Depending on the kinds of files you want to find these email addresses in, you may want to check out these examples first. They elaborate what is summarized as step 1 here.
Finding a Particular, Unspecified Email Address
- Select the files you want to search through in the File Selector.
- Start with a fresh action.
- Leave the action type as “simple search”. Leave the search type as “regular expression”.
- In the search box, enter the regular expression \b[A-Z0-9._%+-]+@[A-Z0-9.-]+\.[A-Z]{2,}\b and make sure to leave “case sensitive search” off.
- Click the Preview button to run the action.
When the action completes running, you will get the list of email addresses on the Results panel. If the list is long, you can sort out the addresses as follows:
- Select “per unique match” from the “group search matches” list, and click the Update button. Each email address now appears only once in the list.
- Select “matches with context” from the “display files and matches” list. This will affect the way the details are displayed in the next step.
- Double-click on an email address to see in which files it occurs. The details will appear in the bottom part of the Results panel.
- Double-click on an address in the details to open the document it was found in. Check the document to see if it is the address you want.
- If not, switch back the Results panel and repeat from step 8.

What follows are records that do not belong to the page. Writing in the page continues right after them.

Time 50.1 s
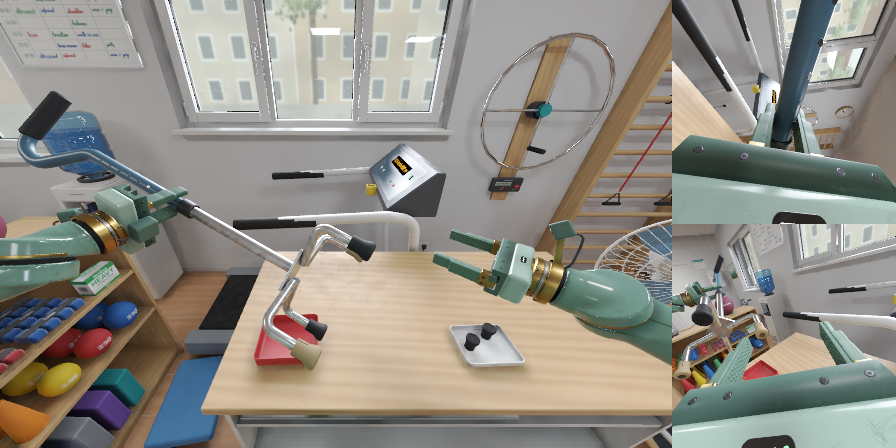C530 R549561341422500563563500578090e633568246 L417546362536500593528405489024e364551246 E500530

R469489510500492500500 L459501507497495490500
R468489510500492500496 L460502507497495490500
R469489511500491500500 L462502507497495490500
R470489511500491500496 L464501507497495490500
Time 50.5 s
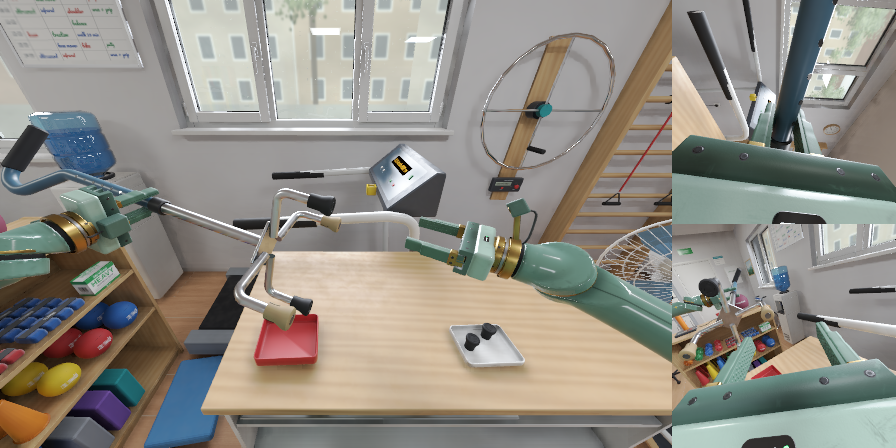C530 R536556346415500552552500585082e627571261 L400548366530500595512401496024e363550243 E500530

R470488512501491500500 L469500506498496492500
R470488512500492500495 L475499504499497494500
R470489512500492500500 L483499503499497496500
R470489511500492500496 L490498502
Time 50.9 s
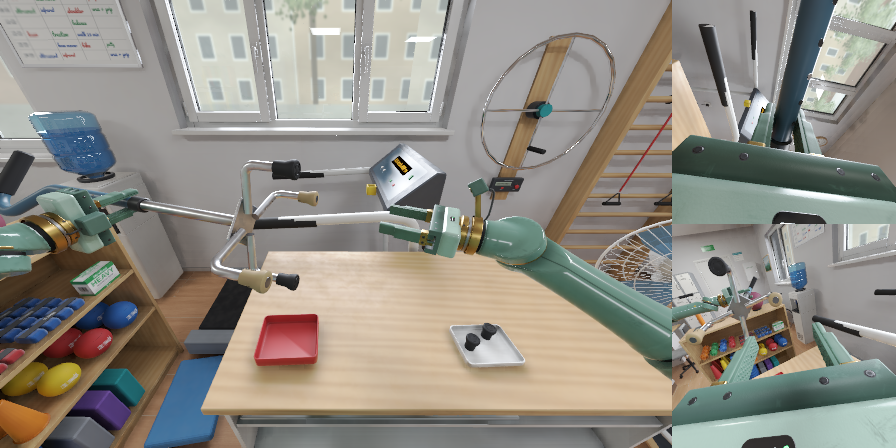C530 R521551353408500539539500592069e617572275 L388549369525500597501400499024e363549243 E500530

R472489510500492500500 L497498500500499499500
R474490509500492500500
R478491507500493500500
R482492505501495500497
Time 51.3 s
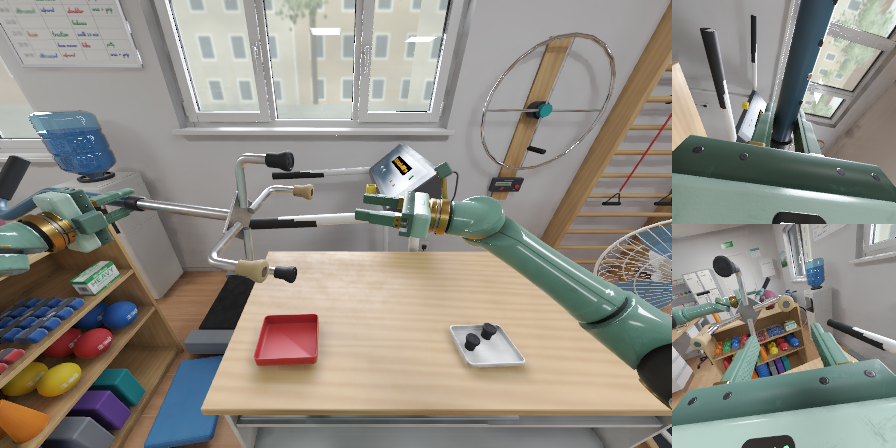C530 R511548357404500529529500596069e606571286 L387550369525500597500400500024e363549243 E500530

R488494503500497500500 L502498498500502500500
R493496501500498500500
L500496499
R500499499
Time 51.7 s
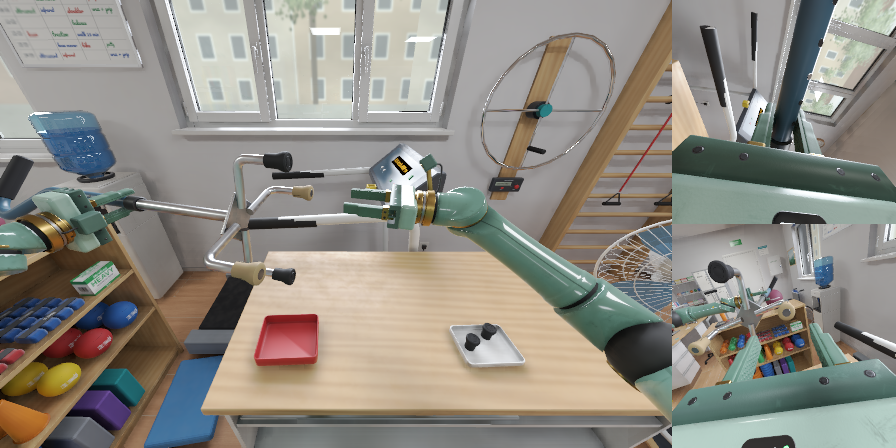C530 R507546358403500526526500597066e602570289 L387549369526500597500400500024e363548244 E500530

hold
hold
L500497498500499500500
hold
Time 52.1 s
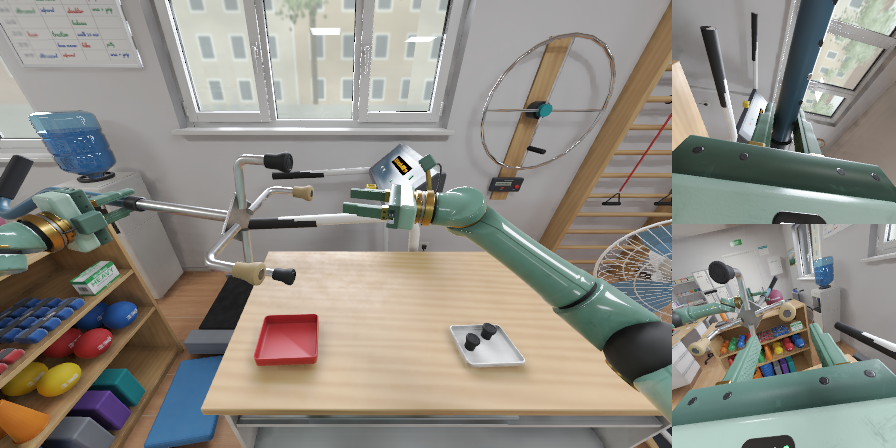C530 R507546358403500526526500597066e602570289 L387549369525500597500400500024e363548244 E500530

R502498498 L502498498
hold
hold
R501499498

This action is available in the PowerGREP5.pgl library as “Email: Find email addresses”.
How to Get a List of all Email Addresses
When you follow the above steps, you will get a list of all addresses in step 6. If you want to save the results into a file, you can either copy-and-paste the results from step 6 above into a text editor, or you can make PowerGREP do this for you with the steps below.
- Select the files you want to search through in the File Selector.
- Start with a fresh action.
- Set the action type to “collect data”.
- Turn on “group identical matches”.
- Then turn on the newly revealed option “group results for all files”.
- Leave the search type as “regular expression” and make sure to leave “case sensitive search” off.
- Enter the regular expression \b[A-Z0-9._%+-]+@[A-Z0-9.-]+\.[A-Z]{2,}\b into the Search box.
- Select “save results into a single file” in the target file creation list.
- Click the ellipsis (...) button next to “target file location”, and select the file you want to save the results into.
- If you want a comma-delimited list of addresses for use with email software, set “between collected text” to “text between matches and files”. Then type in a comma in the box that appears below the “between collected text” drop-down list.
- Click the Collect button to run the action.
This will produce the same results as in step 6 in the first method, with one difference: if you double-click an address in the results, PowerGREP will open the target file in the editor rather than the file the email address was found in.
This action is available in the PowerGREP5.pgl library as “Email: Get a list of all email addresses (one per line)”. The comma-delimited variant is available as “Email: Get a list of all email addresses delimited with commas”. The actions in the sample library use a more complicated and slightly more accurate regex to find the email addresses. But the basic regex shown above will do the job just fine. The section with regular expression examples in this help file has a detailed discussion about matching email addresses with regular expressions with many more examples.